Chapter 78 The Psychic Protocol
Evelyn's POV - Adrian's Office - 2:52 PM
"Psychic soldiers."
The words hung in the air like a bomb waiting to detonate.
"That's impossible," Adrian said flatly. "Psychic abilities aren't real. They're—"
"Science fiction?" Dr. Hartley interrupted. "That's what most people think. That's what we wanted them to think. But Dr. Grant Evelyn you were part of the team that proved otherwise."
I stared at her, my mind racing. "I don't remember any of this."
"Of course you don't," Dr. Hartley said. "Because someone went to great lengths to ensure you wouldn't. The memory suppression you underwent three years ago? That wasn't the first time your memories were tampered with. After the explosion eight years ago, someone performed extensive neural surgery on you. Not just to erase Operation Mindbreak. To erase something else. Something you could do."
My hand moved instinctively to the scar behind my right ear. The one Dr. Ashford had found months ago.
"What could I do?" I asked, though part of me wasn't sure I wanted to know the answer.
Dr. Hartley pulled out a tablet and opened a heavily redacted file. "Operation Mindbreak was started in 2015 with a simple question: could we enhance human cognitive abilities to the point of genuine extrasensory perception? Not tricks or cold reading, but actual telepathy, precognition, remote viewing. The military applications were obvious."
"You experimented on soldiers," Marcus said, his voice hard.
"We experimented on volunteers," Dr.

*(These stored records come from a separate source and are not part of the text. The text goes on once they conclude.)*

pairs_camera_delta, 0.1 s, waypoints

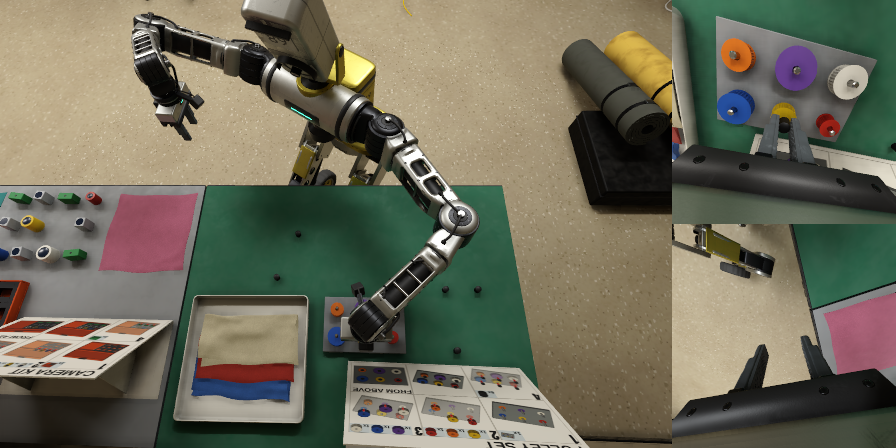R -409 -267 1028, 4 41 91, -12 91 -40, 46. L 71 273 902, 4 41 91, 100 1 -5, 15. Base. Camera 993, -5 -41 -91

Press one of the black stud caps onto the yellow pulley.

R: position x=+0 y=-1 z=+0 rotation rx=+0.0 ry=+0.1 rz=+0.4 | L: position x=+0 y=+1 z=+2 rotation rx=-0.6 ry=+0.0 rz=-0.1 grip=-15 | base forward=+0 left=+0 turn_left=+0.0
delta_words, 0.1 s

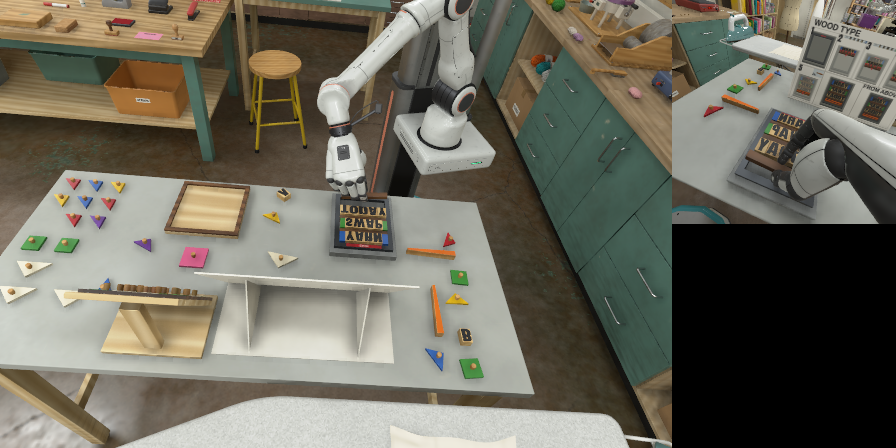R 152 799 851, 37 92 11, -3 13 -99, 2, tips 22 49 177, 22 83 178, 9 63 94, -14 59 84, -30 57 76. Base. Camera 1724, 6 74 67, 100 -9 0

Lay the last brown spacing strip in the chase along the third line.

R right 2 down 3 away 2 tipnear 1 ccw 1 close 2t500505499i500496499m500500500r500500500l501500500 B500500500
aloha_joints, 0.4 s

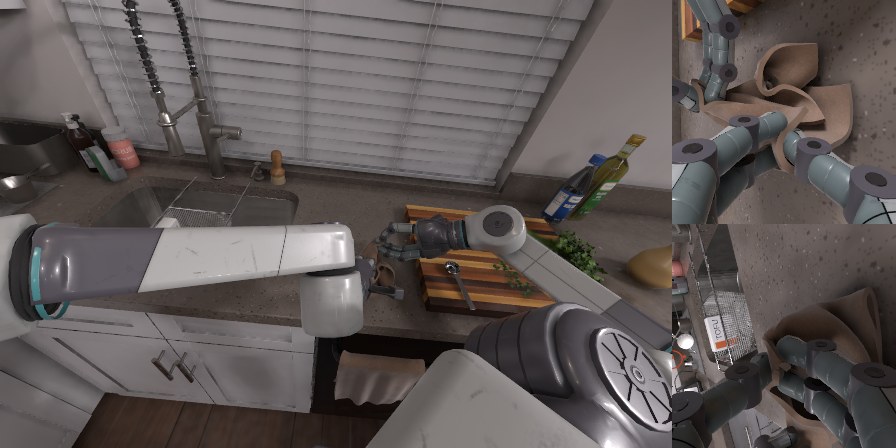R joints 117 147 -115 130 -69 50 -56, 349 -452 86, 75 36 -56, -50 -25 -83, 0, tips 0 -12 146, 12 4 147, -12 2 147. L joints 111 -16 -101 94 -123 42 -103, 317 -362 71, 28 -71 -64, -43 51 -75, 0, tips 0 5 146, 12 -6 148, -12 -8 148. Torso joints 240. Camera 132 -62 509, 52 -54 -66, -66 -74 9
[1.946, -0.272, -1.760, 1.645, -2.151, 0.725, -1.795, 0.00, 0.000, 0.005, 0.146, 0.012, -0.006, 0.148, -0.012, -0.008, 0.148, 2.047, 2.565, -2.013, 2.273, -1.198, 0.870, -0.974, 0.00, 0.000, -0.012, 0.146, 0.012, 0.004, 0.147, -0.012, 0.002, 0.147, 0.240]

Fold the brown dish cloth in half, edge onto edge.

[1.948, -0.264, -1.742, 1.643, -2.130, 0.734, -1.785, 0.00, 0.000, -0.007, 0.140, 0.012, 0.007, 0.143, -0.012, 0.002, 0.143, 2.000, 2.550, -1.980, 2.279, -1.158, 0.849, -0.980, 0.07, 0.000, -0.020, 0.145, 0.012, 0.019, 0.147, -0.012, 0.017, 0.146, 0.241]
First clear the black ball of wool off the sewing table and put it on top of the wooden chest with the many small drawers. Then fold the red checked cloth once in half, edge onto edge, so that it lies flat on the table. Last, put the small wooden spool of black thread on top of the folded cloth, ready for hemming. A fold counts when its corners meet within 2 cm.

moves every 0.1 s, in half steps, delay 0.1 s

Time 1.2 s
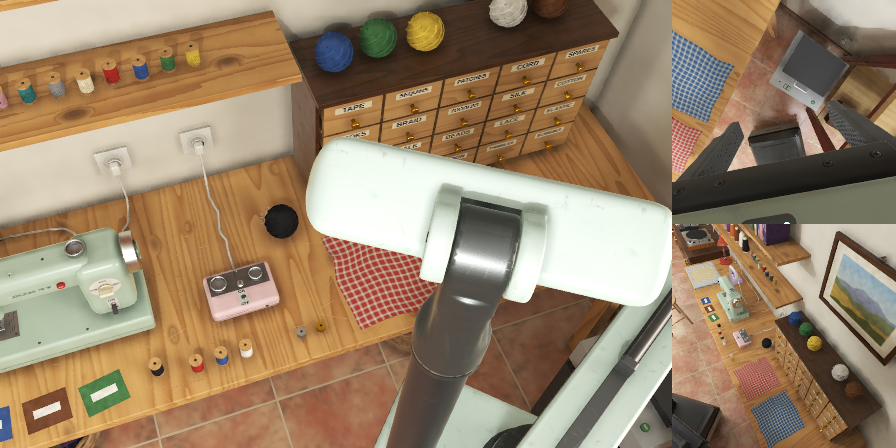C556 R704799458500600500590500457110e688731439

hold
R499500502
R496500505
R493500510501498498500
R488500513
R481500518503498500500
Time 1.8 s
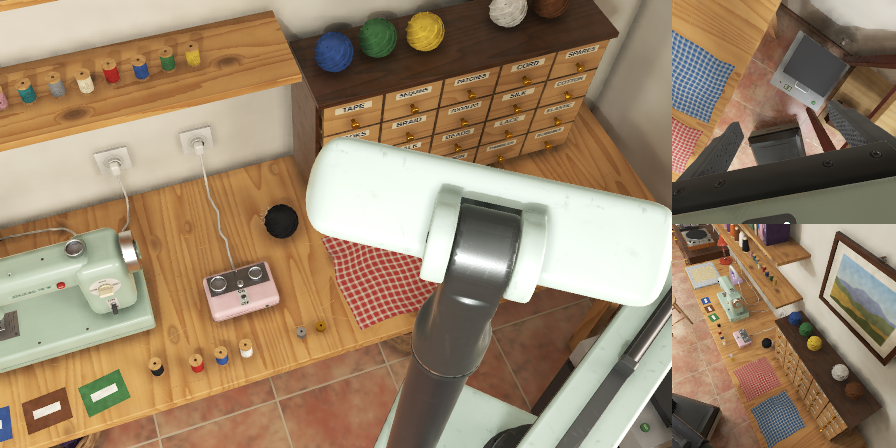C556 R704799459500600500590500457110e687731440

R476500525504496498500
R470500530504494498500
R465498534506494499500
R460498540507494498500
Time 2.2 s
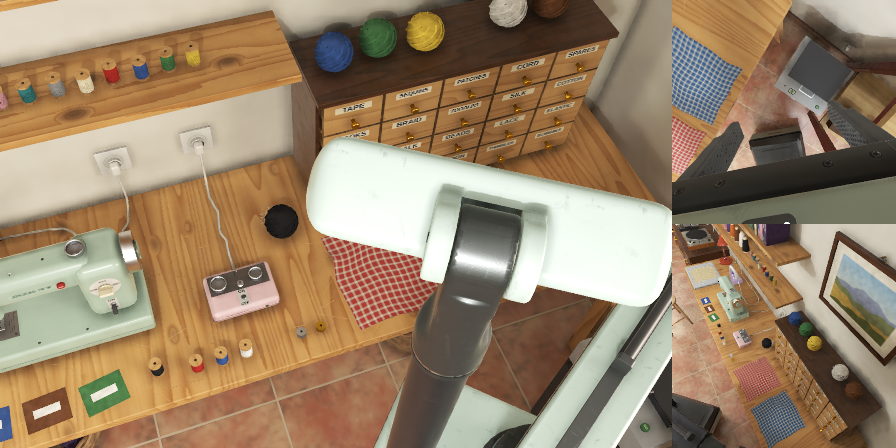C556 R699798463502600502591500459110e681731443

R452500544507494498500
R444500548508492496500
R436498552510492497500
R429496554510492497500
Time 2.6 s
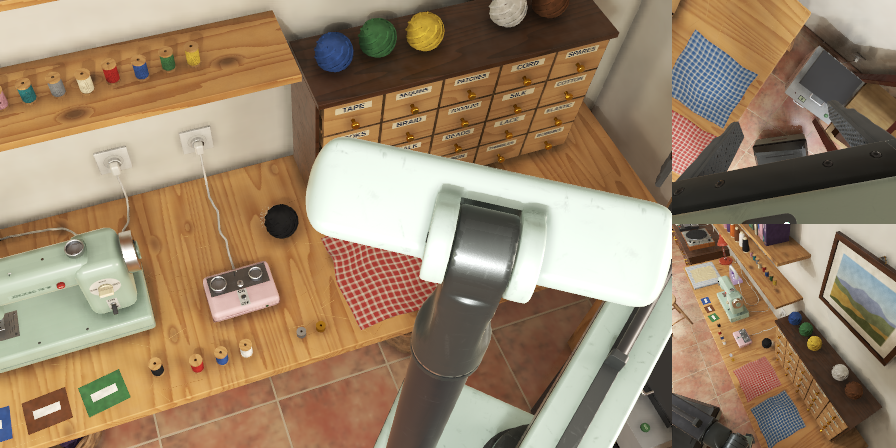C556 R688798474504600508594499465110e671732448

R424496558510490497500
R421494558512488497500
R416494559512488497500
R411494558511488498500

Hartley corrected. "Soldiers who understood the risks and agreed to participate. Dr. Martinez—Evelyn was one of those volunteers. But she wasn't just a subject. She was also the lead researcher. Because she was the only one who showed genuine, measurable results."
"You're saying I'm psychic," I said, the words feeling absurd even as I spoke them.

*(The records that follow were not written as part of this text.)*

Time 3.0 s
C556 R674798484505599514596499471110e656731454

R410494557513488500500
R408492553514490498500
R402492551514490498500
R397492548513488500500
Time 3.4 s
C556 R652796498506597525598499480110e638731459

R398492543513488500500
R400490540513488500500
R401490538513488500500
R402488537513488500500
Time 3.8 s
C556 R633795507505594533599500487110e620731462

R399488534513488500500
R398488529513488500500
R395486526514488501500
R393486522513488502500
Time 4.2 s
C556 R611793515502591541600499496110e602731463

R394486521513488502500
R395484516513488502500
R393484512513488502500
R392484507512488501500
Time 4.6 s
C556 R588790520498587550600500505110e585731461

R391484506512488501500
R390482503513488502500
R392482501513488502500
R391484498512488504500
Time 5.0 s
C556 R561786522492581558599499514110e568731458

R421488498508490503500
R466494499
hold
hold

"I'm saying you were," Dr. Hartley said. "Before the explosion. Before the surgery. You demonstrated consistent, reproducible telepathic abilities. You could read surface thoughts, sense emotional states, occasionally catch glimpses of future events. Nothing dramatic no mind control or telekinesis. But enough that it was undeniably real."
Adrian moved closer to me protectively. "Even if this is true snd I'm not saying I believe it why would that be worth killing someone over?"
"Because of what she discovered," Dr. Hartley said. "Dr. Martinez didn't just prove that psychic abilities could be enhanced. She proved how they were being enhanced. And the answer—" She paused. "—the answer was that certain people are born with latent psychic abilities. They just need the right trigger to activate them."
"What kind of trigger?" I asked.
"Trauma," Dr. Hartley said quietly. "Specifically, severe childhood trauma. Abuse, neglect, near-death experiences. We discovered that every volunteer who developed measurable psychic abilities had experienced significant trauma before age ten. The trauma literally rewired their neural pathways, creating connections that shouldn't exist."
My mouth went dry. "So you started deliberately traumatizing children?"
"No," Dr. Hartley said firmly. "God, no. When Dr. Martinez presented her findings, when she showed that psychic ability correlated with childhood trauma she argued that we should shut down the program immediately. That it was unethical to continue. That if the research fell into the wrong hands, someone might start deliberately traumatizing children to create psychic soldiers."
"But someone didn't want to shut it down," Adrian said.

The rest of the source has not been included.